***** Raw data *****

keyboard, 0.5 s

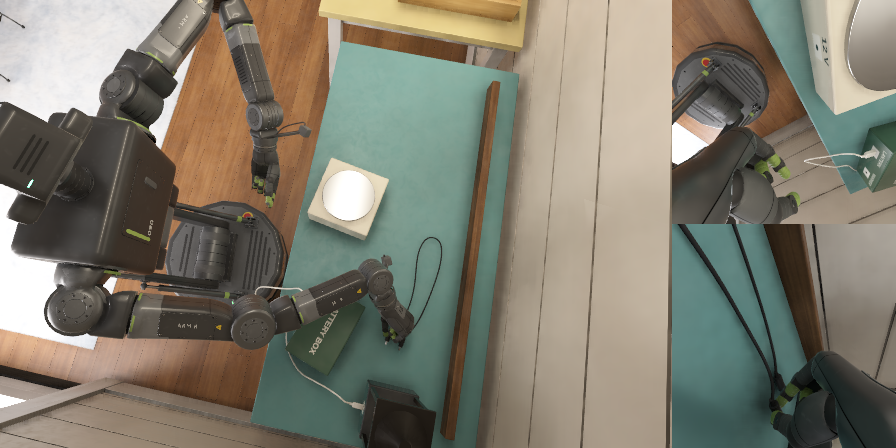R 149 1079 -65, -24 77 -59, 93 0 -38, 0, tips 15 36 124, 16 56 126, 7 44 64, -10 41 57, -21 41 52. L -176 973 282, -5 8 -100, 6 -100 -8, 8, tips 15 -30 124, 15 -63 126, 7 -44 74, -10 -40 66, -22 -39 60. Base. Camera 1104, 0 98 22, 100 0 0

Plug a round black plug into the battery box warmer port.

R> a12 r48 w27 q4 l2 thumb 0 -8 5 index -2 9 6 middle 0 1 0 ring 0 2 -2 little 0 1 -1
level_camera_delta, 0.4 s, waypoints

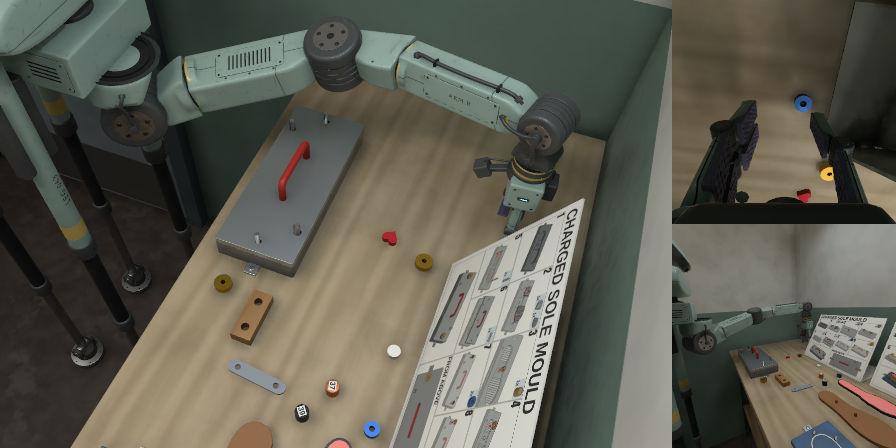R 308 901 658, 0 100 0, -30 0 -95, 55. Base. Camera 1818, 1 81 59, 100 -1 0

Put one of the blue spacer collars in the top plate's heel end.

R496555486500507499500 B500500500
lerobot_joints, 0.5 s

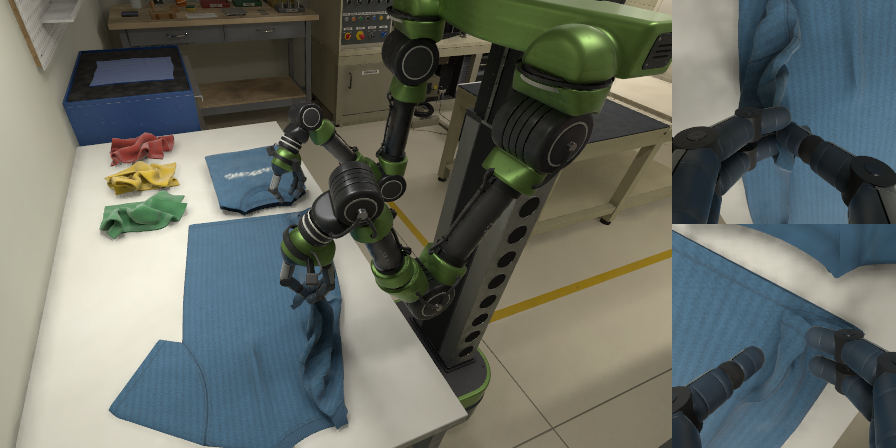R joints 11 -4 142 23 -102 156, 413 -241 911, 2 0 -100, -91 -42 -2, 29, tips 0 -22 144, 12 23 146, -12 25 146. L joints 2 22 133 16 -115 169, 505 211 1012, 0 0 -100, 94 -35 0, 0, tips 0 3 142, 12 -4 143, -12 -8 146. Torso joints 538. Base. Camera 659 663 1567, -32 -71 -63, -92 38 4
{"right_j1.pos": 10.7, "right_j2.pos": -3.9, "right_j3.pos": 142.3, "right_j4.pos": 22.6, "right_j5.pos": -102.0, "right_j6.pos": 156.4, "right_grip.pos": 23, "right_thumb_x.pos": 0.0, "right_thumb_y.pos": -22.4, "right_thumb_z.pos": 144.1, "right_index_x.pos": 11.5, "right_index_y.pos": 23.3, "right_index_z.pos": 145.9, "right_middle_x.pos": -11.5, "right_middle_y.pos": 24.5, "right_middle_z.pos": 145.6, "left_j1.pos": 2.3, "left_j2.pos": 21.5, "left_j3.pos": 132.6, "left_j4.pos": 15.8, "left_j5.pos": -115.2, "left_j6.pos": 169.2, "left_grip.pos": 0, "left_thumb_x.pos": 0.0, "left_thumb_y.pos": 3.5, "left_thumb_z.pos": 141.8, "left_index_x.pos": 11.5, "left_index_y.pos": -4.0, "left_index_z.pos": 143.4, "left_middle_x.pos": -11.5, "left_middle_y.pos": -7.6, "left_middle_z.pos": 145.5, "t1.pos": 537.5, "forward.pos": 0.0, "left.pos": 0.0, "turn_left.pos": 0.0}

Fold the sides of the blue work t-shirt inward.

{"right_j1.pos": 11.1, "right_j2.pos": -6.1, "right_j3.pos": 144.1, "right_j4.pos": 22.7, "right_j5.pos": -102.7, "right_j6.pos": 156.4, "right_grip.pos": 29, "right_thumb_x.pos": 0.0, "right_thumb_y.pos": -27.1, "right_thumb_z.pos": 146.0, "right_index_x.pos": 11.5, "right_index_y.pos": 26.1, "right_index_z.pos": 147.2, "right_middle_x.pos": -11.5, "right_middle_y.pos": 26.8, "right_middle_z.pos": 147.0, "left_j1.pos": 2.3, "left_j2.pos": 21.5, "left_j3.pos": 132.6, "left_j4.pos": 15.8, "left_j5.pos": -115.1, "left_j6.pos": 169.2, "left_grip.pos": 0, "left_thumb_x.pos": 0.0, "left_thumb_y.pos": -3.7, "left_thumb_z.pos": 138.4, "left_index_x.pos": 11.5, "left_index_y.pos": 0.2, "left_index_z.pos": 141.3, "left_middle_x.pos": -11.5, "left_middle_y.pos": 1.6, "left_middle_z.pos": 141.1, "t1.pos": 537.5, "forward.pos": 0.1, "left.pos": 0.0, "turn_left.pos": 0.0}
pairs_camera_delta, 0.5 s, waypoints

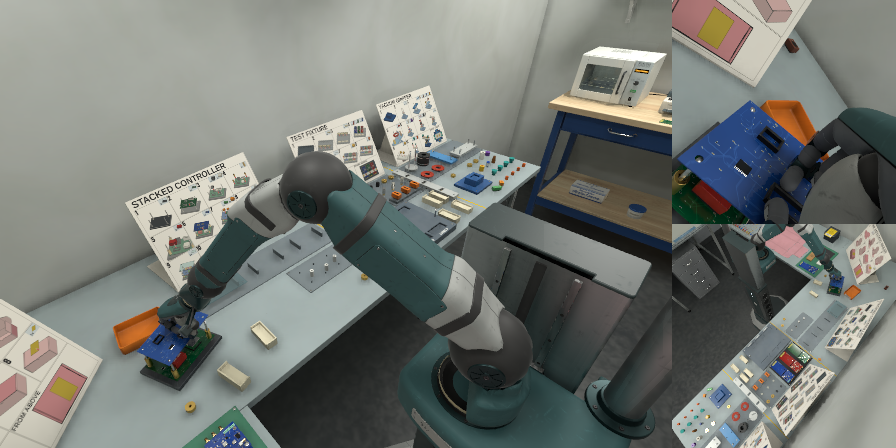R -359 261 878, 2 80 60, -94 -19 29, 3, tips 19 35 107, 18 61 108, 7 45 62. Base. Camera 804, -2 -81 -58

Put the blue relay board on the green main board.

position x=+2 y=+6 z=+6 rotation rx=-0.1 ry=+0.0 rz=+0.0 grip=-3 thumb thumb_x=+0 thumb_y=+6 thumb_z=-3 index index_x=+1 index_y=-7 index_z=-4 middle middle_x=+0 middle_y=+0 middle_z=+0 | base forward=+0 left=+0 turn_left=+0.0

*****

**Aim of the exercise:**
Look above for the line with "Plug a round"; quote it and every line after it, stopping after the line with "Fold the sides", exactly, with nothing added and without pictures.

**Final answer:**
Plug a round black plug into the battery box warmer port.

R> a12 r48 w27 q4 l2 thumb 0 -8 5 index -2 9 6 middle 0 1 0 ring 0 2 -2 little 0 1 -1
level_camera_delta, 0.4 s, waypoints

R 308 901 658, 0 100 0, -30 0 -95, 55. Base. Camera 1818, 1 81 59, 100 -1 0

Put one of the blue spacer collars in the top plate's heel end.

R496555486500507499500 B500500500
lerobot_joints, 0.5 s

R joints 11 -4 142 23 -102 156, 413 -241 911, 2 0 -100, -91 -42 -2, 29, tips 0 -22 144, 12 23 146, -12 25 146. L joints 2 22 133 16 -115 169, 505 211 1012, 0 0 -100, 94 -35 0, 0, tips 0 3 142, 12 -4 143, -12 -8 146. Torso joints 538. Base. Camera 659 663 1567, -32 -71 -63, -92 38 4
{"right_j1.pos": 10.7, "right_j2.pos": -3.9, "right_j3.pos": 142.3, "right_j4.pos": 22.6, "right_j5.pos": -102.0, "right_j6.pos": 156.4, "right_grip.pos": 23, "right_thumb_x.pos": 0.0, "right_thumb_y.pos": -22.4, "right_thumb_z.pos": 144.1, "right_index_x.pos": 11.5, "right_index_y.pos": 23.3, "right_index_z.pos": 145.9, "right_middle_x.pos": -11.5, "right_middle_y.pos": 24.5, "right_middle_z.pos": 145.6, "left_j1.pos": 2.3, "left_j2.pos": 21.5, "left_j3.pos": 132.6, "left_j4.pos": 15.8, "left_j5.pos": -115.2, "left_j6.pos": 169.2, "left_grip.pos": 0, "left_thumb_x.pos": 0.0, "left_thumb_y.pos": 3.5, "left_thumb_z.pos": 141.8, "left_index_x.pos": 11.5, "left_index_y.pos": -4.0, "left_index_z.pos": 143.4, "left_middle_x.pos": -11.5, "left_middle_y.pos": -7.6, "left_middle_z.pos": 145.5, "t1.pos": 537.5, "forward.pos": 0.0, "left.pos": 0.0, "turn_left.pos": 0.0}

Fold the sides of the blue work t-shirt inward.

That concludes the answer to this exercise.